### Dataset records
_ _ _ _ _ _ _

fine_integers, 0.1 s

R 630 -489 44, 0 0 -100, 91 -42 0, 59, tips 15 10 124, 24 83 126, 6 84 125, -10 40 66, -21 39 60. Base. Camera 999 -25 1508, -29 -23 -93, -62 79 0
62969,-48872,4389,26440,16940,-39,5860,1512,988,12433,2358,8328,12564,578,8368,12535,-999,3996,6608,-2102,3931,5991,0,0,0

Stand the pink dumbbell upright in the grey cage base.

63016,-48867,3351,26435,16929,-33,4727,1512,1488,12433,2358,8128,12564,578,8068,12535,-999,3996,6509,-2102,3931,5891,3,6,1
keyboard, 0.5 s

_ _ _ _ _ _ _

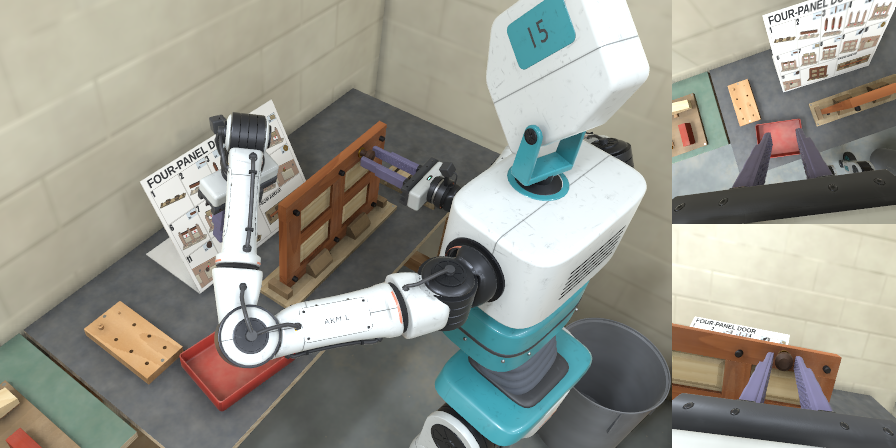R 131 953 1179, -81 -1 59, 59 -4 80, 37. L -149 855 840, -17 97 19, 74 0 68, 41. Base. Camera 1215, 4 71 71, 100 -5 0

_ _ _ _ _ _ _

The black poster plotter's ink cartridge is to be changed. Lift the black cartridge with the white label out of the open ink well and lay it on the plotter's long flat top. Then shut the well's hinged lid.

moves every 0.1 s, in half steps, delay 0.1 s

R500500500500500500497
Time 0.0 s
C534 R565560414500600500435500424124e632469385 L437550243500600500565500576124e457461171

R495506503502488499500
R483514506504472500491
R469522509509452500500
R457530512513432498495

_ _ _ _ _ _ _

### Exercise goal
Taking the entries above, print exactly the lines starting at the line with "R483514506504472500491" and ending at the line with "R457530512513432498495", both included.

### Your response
R483514506504472500491
R469522509509452500500
R457530512513432498495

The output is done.